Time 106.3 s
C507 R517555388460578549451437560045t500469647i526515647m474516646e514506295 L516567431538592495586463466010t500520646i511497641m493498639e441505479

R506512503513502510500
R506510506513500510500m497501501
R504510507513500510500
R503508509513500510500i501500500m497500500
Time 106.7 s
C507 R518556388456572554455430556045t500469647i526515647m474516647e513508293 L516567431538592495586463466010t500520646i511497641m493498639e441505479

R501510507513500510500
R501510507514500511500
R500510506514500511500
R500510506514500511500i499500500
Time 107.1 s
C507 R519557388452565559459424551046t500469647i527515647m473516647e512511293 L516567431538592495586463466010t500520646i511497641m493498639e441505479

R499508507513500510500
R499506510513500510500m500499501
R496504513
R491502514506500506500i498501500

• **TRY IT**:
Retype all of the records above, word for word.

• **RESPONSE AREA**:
Time 106.3 s
C507 R517555388460578549451437560045t500469647i526515647m474516646e514506295 L516567431538592495586463466010t500520646i511497641m493498639e441505479

R506512503513502510500
R506510506513500510500m497501501
R504510507513500510500
R503508509513500510500i501500500m497500500
Time 106.7 s
C507 R518556388456572554455430556045t500469647i526515647m474516647e513508293 L516567431538592495586463466010t500520646i511497641m493498639e441505479

R501510507513500510500
R501510507514500511500
R500510506514500511500
R500510506514500511500i499500500
Time 107.1 s
C507 R519557388452565559459424551046t500469647i527515647m473516647e512511293 L516567431538592495586463466010t500520646i511497641m493498639e441505479

R499508507513500510500
R499506510513500510500m500499501
R496504513
R491502514506500506500i498501500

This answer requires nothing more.